By Rich Lowry
Tuesday, January 31, 2023
There’s nothing white supremacy can’t do.
It is supposedly so pervasive and powerful that it can
cause black men to sign up to serve as police officers in a majority-black city
and severely beat a black arrestee.
It is to the contemporary Left what capital was to Marx,
sex was to Freud, and gravity was to Newton.
It is the King Charles head of American public life, a
matter of obsession that comes up in debates and contexts where it has no
possible relevance.
An opinion piece at CNN by former Obama official Van
Jones was headlined, “The police who killed Tyre Nichols were Black. But they
might still have been driven by racism.”
A piece at the New York Times on Memphis related the view that
it “is the system and the tactics that foster racism and violence,”
not “the specific racial identities of officers.”
This argument gets points for novelty but none for
plausibility. The Memphis officers who brutalized Tyre Nichols may be guilty of
many things — incompetence, malice, criminal wrongdoing — but white supremacy
is unlikely to be one of them.
Presumably these officers don’t all hate their parents,
children, neighbors, and colleagues as unworthy, racially inferior people who
deserve no protection under our laws.
Maybe it’s only as police officers that these men become
unwitting tools of white supremacy? This makes no sense, either. The Atlantic noted
in an article last year that FBI data showed Memphis to be the most violent
metropolitan jurisdiction in the United States in 2020. According to the New
York Times, Memphis had nearly 350 murders in 2021, when New York City — 13
times larger — had about 480.
Of course, these murders disproportionately affect young
black men.
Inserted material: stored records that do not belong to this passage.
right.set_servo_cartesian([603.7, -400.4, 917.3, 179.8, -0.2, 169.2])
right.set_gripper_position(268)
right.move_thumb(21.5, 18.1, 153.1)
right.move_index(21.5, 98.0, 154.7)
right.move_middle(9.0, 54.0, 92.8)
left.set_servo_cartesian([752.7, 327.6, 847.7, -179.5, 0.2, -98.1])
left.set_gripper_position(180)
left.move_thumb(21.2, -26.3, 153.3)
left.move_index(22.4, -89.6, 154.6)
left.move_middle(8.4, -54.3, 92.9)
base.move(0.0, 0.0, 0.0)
Isn’t this just how a white supremacist would like it —
overwhelmingly black neighborhoods under siege as black men kill other black
men? Why would white supremacism want to interfere with this dynamic by
deploying police units to try to quell the disorder?
Indeed, the false consciousness in Memphis must run deep.
Cerelyn Davis, the city’s first African-American woman police chief, created
the just-disbanded special police unit implicated in the Nichols beating.
Understandably, she thought it was very important to get a handle on rising
homicides and dangerous reckless driving, but, unbeknownst to her, she was just
serving the man.
The obsession with white supremacy is perverse and
insulting on several levels.
It implies that if urban neighborhoods are under-policed
and dangerous, that is their natural state. But if they are robustly policed to
try to make them safer — a worthy project that tends to be supported by people
of all races — that is somehow an inherently “white” initiative.
It suggests that good African-American, Hispanic, and
Asian cops are dupes, puppets on the string of nefarious white people using
them to perpetuate white rule.
And, finally, if taken seriously, it would vitiate the
agency of the cops involved in the abuse of Tyre Nichols. How can they fully
take the blame if an ineradicable, unavoidable force was ultimately responsible
for their behavior?
The explanation for what happened in Memphis is more
straightforward than any of this. Police are given considerable authority, and
human beings — of all races and creeds, in all times and places — have a
natural tendency to abuse authority unless constrained by institutions, norms,
and accountability.
If you are unwilling to believe that the cops in this
case were self-loathing black men, then their behavior becomes a function of
poor training and supervision, abysmal decision-making, anger in the moment,
free-floating cruelty, or some combination of these things.
The Left elevates race above all the other factors that
might play into a police encounter gone horribly wrong because the racial
interpretation allows it to make a broader critique of American society and
force wide-ranging political and social changes.
This is a very useful narrative, which is why the Left is
loath to give it up even in an incident involving black cops.